There are still a lot of people out there who believe that government can solve problems.  I'd be happy if government would simply stop creating them.

Like I've Been Saying All Along ...

It's a fad.  And fads come and go.

Speaking of global warming, Investor's Business Daily:
Just as fears over Alar toxicity, destruction of the Amazon rain forest, a new ice age and other apocalyptic warnings lost their relevance, the global warming scare is destined to fade entirely from the public mind.
The editorial could have added acid rain, spotted owls, and ozone hole depletion to the list of dire warnings that came and went.

Not that those who came close to destroying civilization will ever admit that they were wrong.  They'll simply migrate to a new apocalypse.  That's what fads are all about.

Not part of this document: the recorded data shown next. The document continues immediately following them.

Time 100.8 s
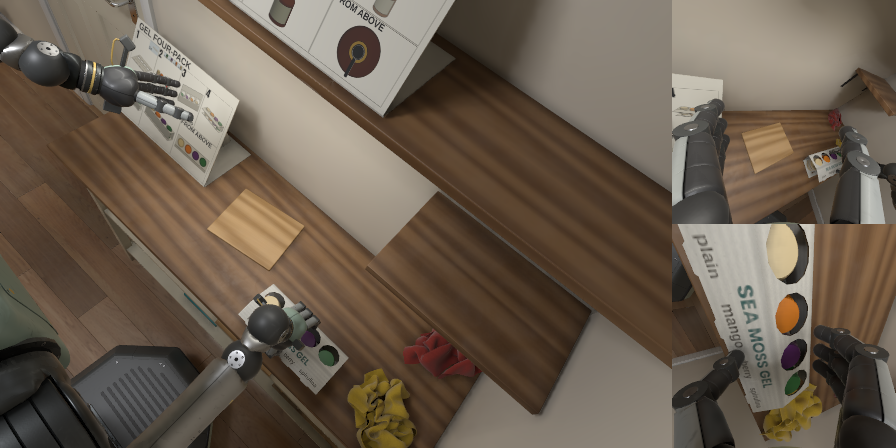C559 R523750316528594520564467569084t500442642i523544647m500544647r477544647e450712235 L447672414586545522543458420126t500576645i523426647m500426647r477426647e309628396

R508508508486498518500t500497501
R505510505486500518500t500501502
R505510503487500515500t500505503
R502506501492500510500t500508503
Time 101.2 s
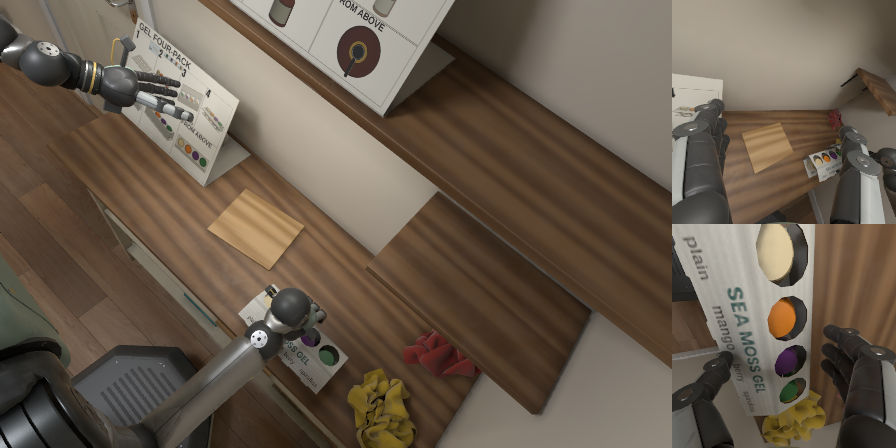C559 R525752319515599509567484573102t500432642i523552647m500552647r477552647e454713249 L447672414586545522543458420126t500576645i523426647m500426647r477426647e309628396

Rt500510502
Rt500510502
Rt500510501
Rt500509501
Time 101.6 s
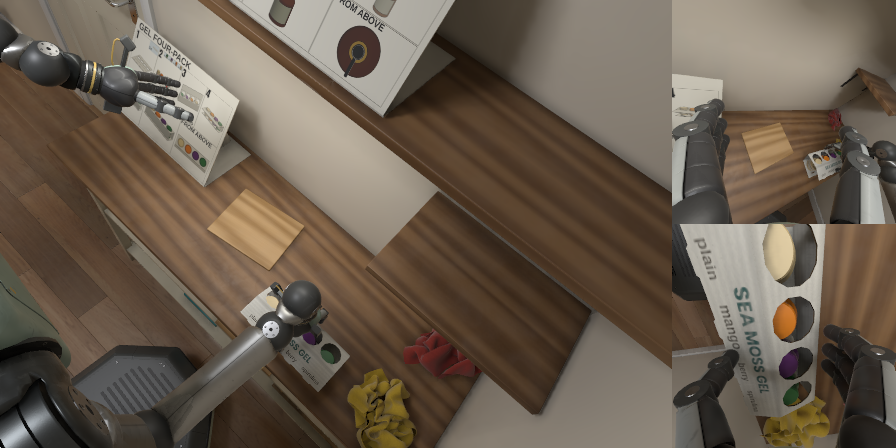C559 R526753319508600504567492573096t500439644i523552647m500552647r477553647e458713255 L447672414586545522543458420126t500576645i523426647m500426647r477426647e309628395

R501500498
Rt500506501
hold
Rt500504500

I can't wait for the next cosmic cataclysm.  Life is so boring otherwise.

Where's The Outrage?

You want to know why so many Americans are uncomfortable with the 9/11 Victory Mosque being planned for Ground Zero?  It's mostly, I think, a regular dose of this kind of headline in the news - "Muslim cleric calls for beheading of Dutch politician" - coupled with a total lack of outrage and denunciation from the American Muslim community when such terrorism - and its advocacy - are perpetrated.

When they get their house in order, we'll talk about a 9/11 mosque.